FIG. 4 is a plan view illustrating a substantial part of the cylinder head alone.

FIG. 5 is a perspective view of the inside of the exhaust-side cam chamber (exhaust-side wall part) seen from the intake side.

FIG. 6 is a perspective cross-sectional view of the cylinder head illustrating the inside of the exhaust-side cam chamber.

FIG. 7 is a cross-sectional view schematically illustrating the cylinder head according to one embodiment (the cross-sectional view taken along a line VII-VII in FIG. 4).

FIG. 8 is a cross-sectional view schematically illustrating the cylinder head according to the embodiment in a state where a head bolt is fastened.

FIG. 9 is a cross-sectional view schematically illustrating a cylinder head according to a comparative example (conventional example) (a schematic cross-sectional view corresponding to the cross-sectional view taken along the line VII-VII in FIG. 4).

FIG. 10 is a cross-sectional view schematically illustrating the cylinder head according to the comparative example in a state where a head bolt is fastened.

FIG. 11 is a cross-sectional view schematically illustrating a cylinder head according to a modification (a schematic cross-sectional view corresponding to the cross-sectional view taken along the line VII-VII in FIG. 4).

FIG. 12 is a cross-sectional view schematically illustrating a cylinder head according to another modification (a schematic cross-sectional view corresponding to the cross-sectional view taken along the line VII-VII in FIG. 4).

Hereinafter, one embodiment of the present disclosure is described in detail with reference to the accompanying drawings.

[1. Engine Structure]

FIG. 1 is a cross-sectional view of a substantial part of an engine provided with a cylinder head according to the present disclosure.
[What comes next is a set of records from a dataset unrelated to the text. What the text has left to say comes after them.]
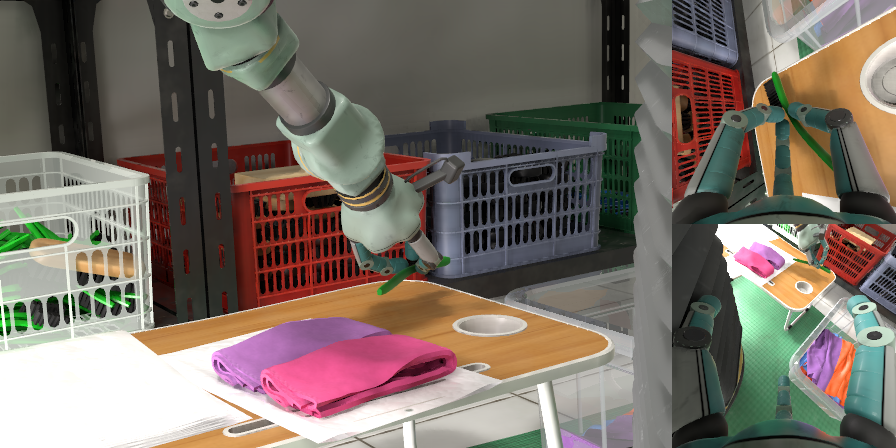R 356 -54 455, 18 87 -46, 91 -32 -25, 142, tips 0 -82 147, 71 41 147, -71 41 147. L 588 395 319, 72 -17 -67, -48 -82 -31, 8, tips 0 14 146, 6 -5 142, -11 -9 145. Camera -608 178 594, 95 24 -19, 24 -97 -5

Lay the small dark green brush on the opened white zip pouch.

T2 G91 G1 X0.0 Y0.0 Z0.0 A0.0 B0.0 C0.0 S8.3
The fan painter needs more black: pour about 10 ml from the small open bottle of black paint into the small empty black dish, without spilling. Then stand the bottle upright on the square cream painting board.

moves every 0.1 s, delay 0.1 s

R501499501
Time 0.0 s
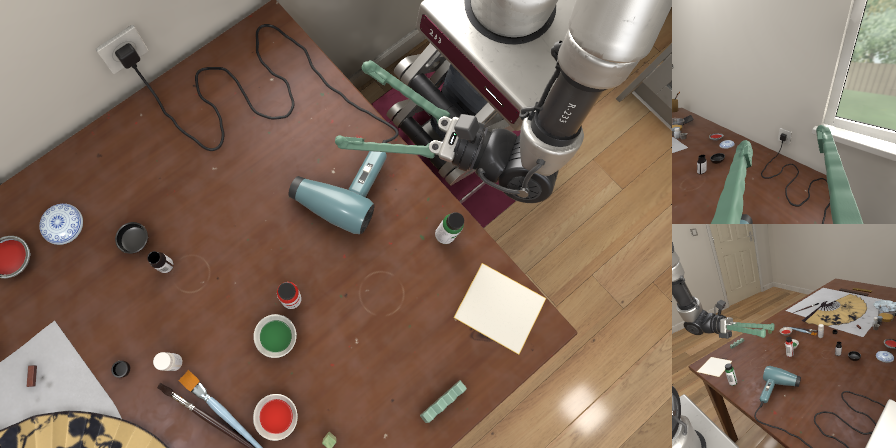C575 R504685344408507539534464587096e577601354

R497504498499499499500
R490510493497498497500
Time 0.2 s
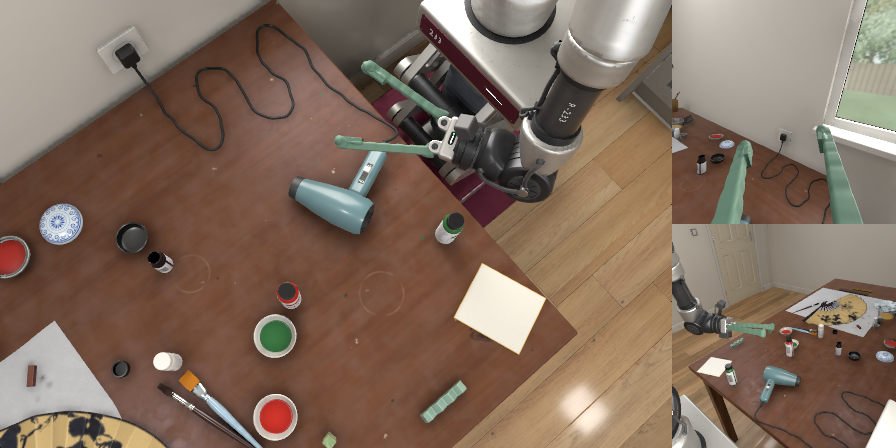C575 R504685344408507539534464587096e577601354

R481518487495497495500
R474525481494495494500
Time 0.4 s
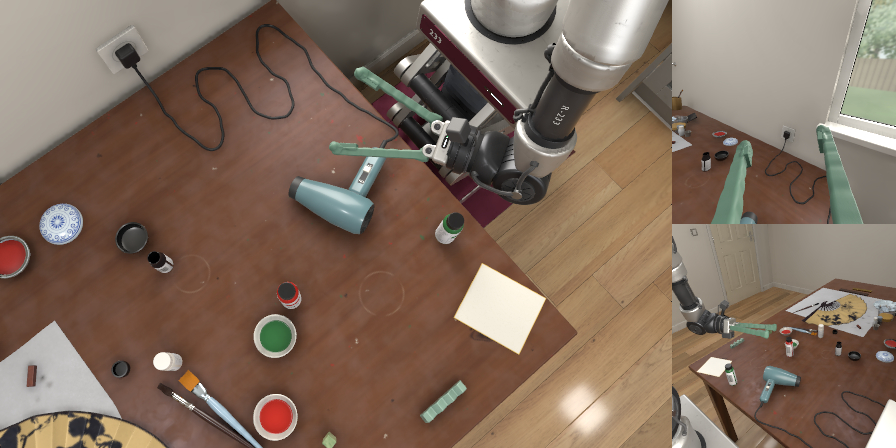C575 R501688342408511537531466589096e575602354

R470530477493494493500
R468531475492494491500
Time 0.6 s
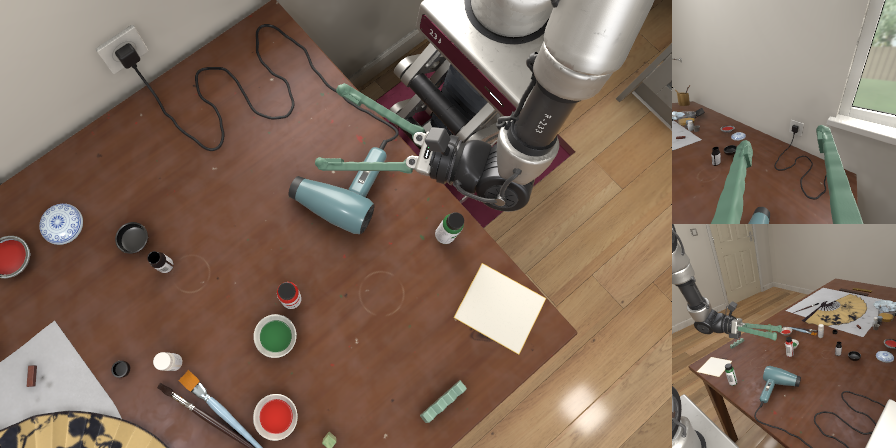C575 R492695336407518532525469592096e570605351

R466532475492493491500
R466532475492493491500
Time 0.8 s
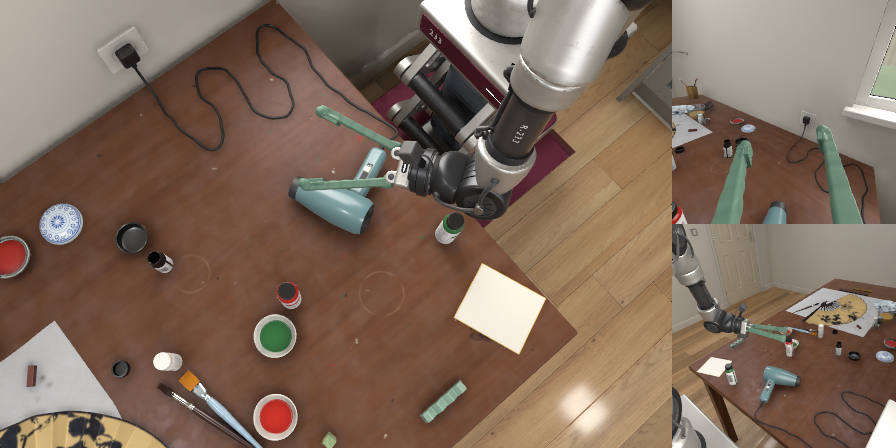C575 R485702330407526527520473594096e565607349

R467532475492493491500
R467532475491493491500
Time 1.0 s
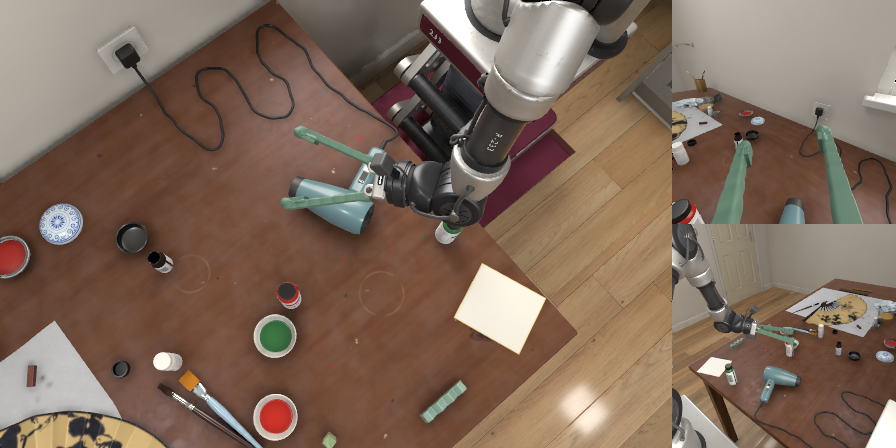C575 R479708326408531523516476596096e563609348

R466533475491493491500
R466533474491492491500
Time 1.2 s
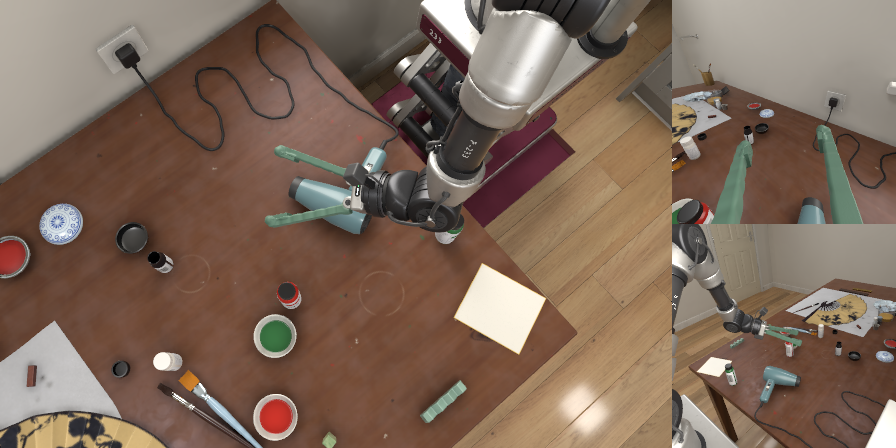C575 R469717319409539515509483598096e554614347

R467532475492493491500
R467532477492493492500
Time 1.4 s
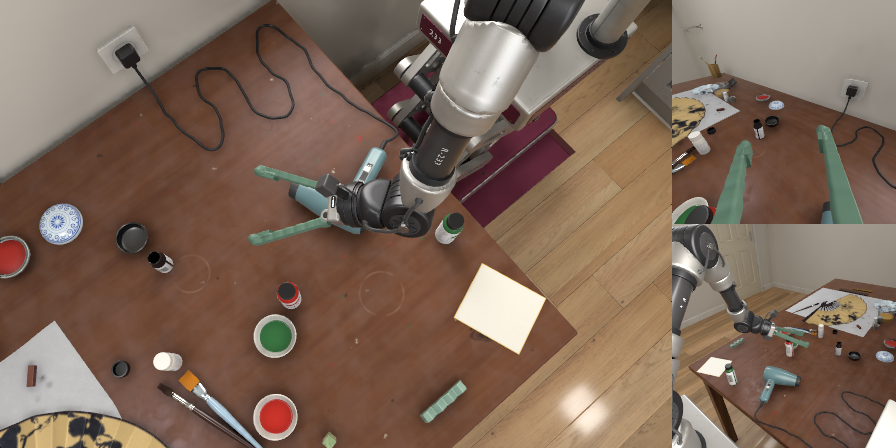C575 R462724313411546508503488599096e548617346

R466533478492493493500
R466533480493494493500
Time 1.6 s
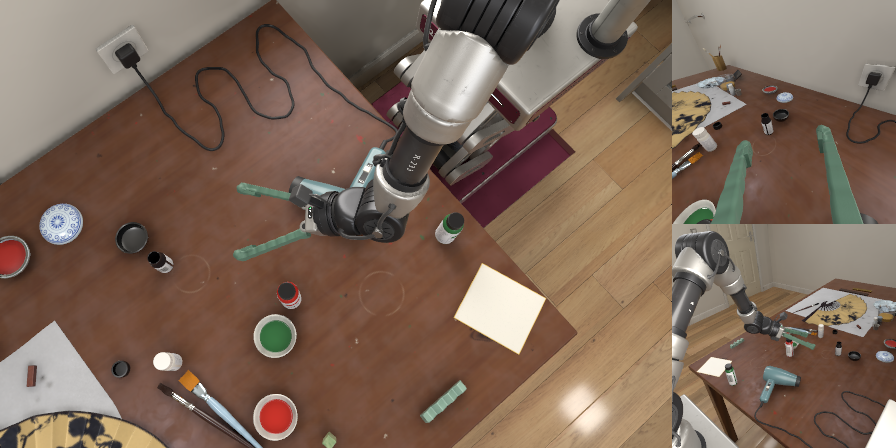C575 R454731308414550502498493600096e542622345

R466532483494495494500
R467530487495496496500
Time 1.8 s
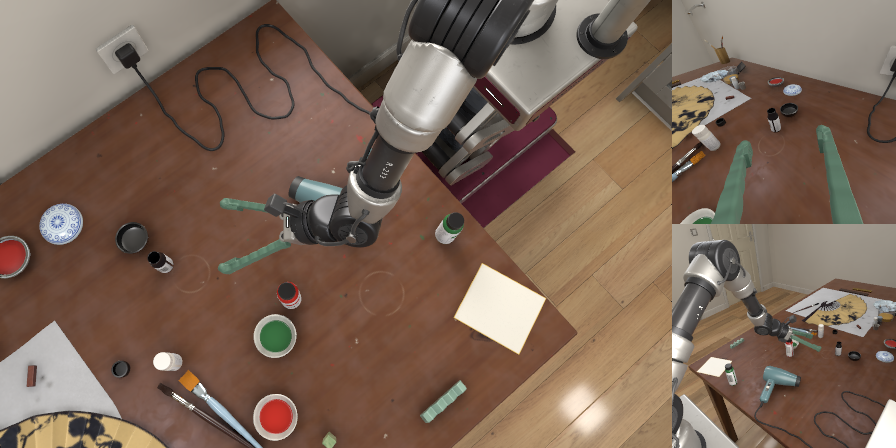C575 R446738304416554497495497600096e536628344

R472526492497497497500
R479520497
An engine 1 illustrated in this figure is an engine for a vehicle, such as an automobile. This engine 1 is an in-line multiple cylinder gasoline engine in which a plurality of cylinders are lined up in a direction perpendicular to the paper surface of this drawing, and FIG. 1 illustrates a cross-section on the exhaust side when the engine 1 is seen from one side in the cylinder lined-up direction. Note that in the following description, otherwise particularly described, the cylinder lined-up direction of the engine 1 is a front-and-rear direction of the engine, and a direction perpendicular to this direction is a width direction of the engine (intake and exhaust direction).

The engine 1 includes a head cover 3, a cylinder head 4, a cylinder block 5, a crank case (not illustrated), and an oil pan (not illustrated) which are coupled in series in the vertical direction. A plurality of cylinder bores 7 are formed in the cylinder block 5, and a piston 8 is slidably accommodated inside each cylinder bore 7. A combustion chamber 11 is formed by the piston 8, the cylinder bore 7, and the cylinder head 4, for every cylinder. The piston 8 of each cylinder is coupled to a crankshaft (not illustrated) rotatably supported by the crank case through a connecting rod (not illustrated).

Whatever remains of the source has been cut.